Did you two ever receive the drawings I emailed you a few weeks ago?  If not, check your junk mail folders.

Andy

Comment by Andy Gelston on December 29, 2017 at 3:44pm

I fabricated new wing struts for 41VT and had to substitute 4130 for the original 1020 streamline tubes.  It required a field approval and so I had to create a table comparing the specs for 1020 in the Metallic Materials Properties Development and Standardization (MMPDS) (formerly known as MIL-HDBK-5) with the data from the heat certs from the mill that extruded the 4130 tube (AS&S can provide this for an additional $15)...or you can use DOM 1020/1025 steel tube from Shapiro Supply in St. Louis.  You'll still need a 337 for the "owner manufactured" headknockers and aileron mods, but it won't require a field approval.  Your AI just signs off the work on the 337 and in the logbook, and sends a copy of the 337 to OK City.
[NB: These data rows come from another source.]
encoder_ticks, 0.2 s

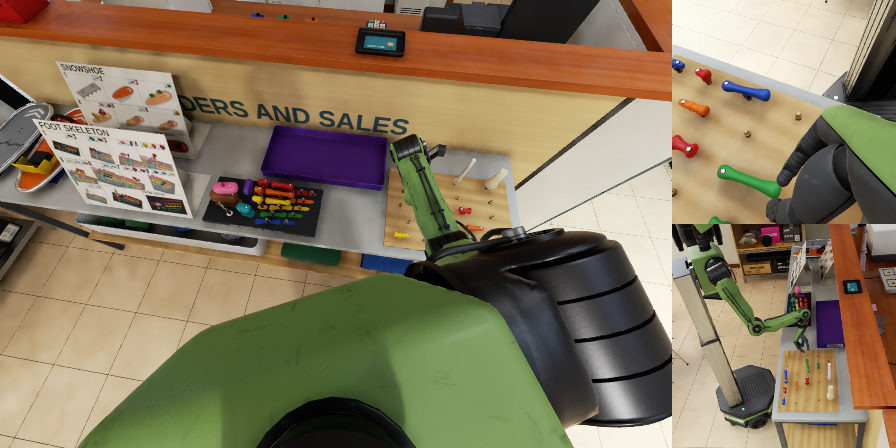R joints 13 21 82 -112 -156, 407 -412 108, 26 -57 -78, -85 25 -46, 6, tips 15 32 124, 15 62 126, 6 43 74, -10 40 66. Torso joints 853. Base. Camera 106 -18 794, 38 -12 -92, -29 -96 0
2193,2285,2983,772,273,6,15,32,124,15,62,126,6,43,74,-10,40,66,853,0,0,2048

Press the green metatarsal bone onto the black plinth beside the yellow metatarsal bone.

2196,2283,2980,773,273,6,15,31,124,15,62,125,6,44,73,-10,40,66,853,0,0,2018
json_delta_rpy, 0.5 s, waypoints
Comment by David G Reichard on December 26, 2017 at 5:44am
Comment by Joseph B. Stanistreet on December 26, 2017 at 5:39am
I am in process of removing wing fabric, have head knockers and associated drawings and specs. I will dig the out. Andy, i am very interested in seeing the seaplane mods PDF for the wings and the fuselage.
jbarrystan@yahoo.com
Comment by Victor Briley on December 25, 2017 at 8:04pm

The 1949 AD specifies .049 -  1025 steel. Is 1025 an old spec that has been replaced with 4130? Aircraft Spruce does not have 1025 steel in their catalog.
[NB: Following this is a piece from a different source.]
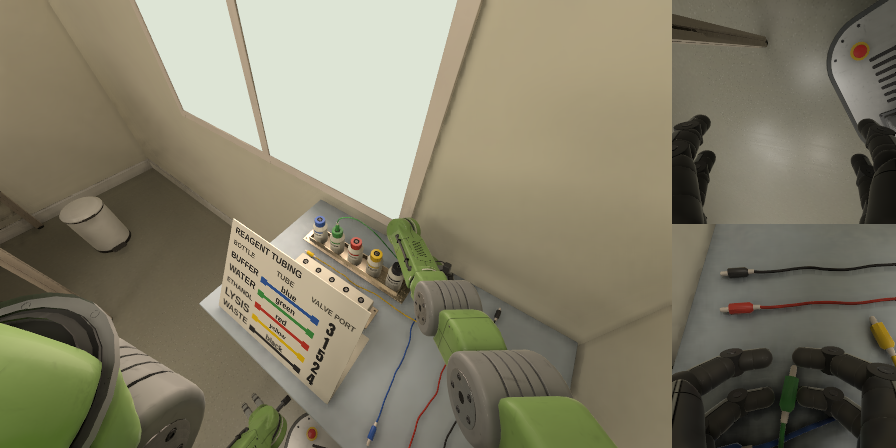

Comment by Victor Briley on December 25, 2017 at 6:56pm

Thank you David and Andy for your input. David, I spoke with you at Osh Kosh last July and it was your plane that I noticed the headknockers on. Andy, I would appreciate it very much if you would email the PDF's to me at vicbriley@frontier.com . I still have the original A50 engine freshly overhauled and ready for installation. I have the left wing nearly complete but not covered yet. This would be the ideal time to perform the mods before I get too far into it. I can work on the right wing while making the mods for both wings. I am working with a local A&P/IA but he has never worked on a Porterfield. Any suggestions you might have would be greatly appreciated.

Comment by Andy Gelston on December 25, 2017 at 9:00am

Thanks, David!  This is the only AD for the skinny birds.  It's a shame the FAA just scanned an old document instead of updating it, but maybe that's Brad's responsibility as TC holder.  Anyway, as an A&P/IA, I would recommend performing the mods on the ailerons and installing the bath towel dryers (that's what I use them for when camping) and build and install the nose ribs, too.  Actually, I highly recommend, if you're rebuilding/restoring your wings, to make all the seaplane mods to them, as this makes them strong enough to safely up the gross weight to 1325 pounds.  I have PDF's of the drawings for the mods that I can email to those who are in the middle of wing work.  If you have your fuselage uncovered, I recommend performing the seaplane mods to it as well, and at the very least, strengthen the landing gear Vee and gear attach points, and update the forward pulley and brake pulley locations.

As for whether or not this applies to the CP-50 or just the -65's: if you still have the A-50 engine installed, I would say it's optional, but if your little girl has an A-65, you should fulfill the AD, as you could possibly encounter aileron flutter at the speeds those extra 15 HP will give you.

Comment by David G Reichard on December 22, 2017 at 4:02pm

http://rgl.faa.gov/Regulatory_and_Guidance_Library/rgAD.nsf/WebSear...

Shows the headknockers (and I have knocked my head - don't) but is titled '44-04-03; Title: Joe Rankin Model CP-65 Airplanes' so I don't know that it applies, but the airframe is the same as far as I know. Always consult you A&P/IA on matters like this.